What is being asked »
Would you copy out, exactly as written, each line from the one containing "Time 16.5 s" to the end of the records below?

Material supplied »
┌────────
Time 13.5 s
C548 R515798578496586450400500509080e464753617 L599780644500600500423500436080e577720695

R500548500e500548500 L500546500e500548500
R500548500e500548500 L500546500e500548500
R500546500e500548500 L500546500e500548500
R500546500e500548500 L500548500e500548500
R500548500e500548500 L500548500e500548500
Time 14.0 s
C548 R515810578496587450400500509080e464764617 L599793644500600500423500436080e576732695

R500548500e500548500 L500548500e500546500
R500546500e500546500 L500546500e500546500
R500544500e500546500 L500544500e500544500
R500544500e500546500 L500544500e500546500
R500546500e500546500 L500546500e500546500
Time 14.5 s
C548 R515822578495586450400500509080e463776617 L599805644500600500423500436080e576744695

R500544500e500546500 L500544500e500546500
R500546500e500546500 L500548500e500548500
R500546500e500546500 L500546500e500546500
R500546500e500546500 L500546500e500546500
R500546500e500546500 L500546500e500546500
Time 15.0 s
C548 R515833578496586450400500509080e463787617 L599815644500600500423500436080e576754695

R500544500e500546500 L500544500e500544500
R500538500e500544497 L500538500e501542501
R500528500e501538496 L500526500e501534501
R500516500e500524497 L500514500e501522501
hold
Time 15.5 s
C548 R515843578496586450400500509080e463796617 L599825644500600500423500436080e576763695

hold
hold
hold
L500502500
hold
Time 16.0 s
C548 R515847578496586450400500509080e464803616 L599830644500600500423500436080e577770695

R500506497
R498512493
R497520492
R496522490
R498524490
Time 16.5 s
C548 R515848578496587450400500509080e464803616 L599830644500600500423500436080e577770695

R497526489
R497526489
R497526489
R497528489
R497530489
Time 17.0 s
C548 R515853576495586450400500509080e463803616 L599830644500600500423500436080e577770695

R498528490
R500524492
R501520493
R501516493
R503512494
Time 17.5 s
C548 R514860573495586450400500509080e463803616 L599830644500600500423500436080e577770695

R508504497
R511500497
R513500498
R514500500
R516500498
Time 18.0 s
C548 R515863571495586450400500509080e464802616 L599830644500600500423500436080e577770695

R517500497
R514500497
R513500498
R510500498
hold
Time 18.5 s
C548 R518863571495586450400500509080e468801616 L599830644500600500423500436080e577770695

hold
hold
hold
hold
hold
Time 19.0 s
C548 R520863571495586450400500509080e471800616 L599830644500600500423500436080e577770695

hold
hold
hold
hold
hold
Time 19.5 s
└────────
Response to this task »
Time 16.5 s
C548 R515848578496587450400500509080e464803616 L599830644500600500423500436080e577770695

R497526489
R497526489
R497526489
R497528489
R497530489
Time 17.0 s
C548 R515853576495586450400500509080e463803616 L599830644500600500423500436080e577770695

R498528490
R500524492
R501520493
R501516493
R503512494
Time 17.5 s
C548 R514860573495586450400500509080e463803616 L599830644500600500423500436080e577770695

R508504497
R511500497
R513500498
R514500500
R516500498
Time 18.0 s
C548 R515863571495586450400500509080e464802616 L599830644500600500423500436080e577770695

R517500497
R514500497
R513500498
R510500498
hold
Time 18.5 s
C548 R518863571495586450400500509080e468801616 L599830644500600500423500436080e577770695

hold
hold
hold
hold
hold
Time 19.0 s
C548 R520863571495586450400500509080e471800616 L599830644500600500423500436080e577770695

hold
hold
hold
hold
hold
Time 19.5 s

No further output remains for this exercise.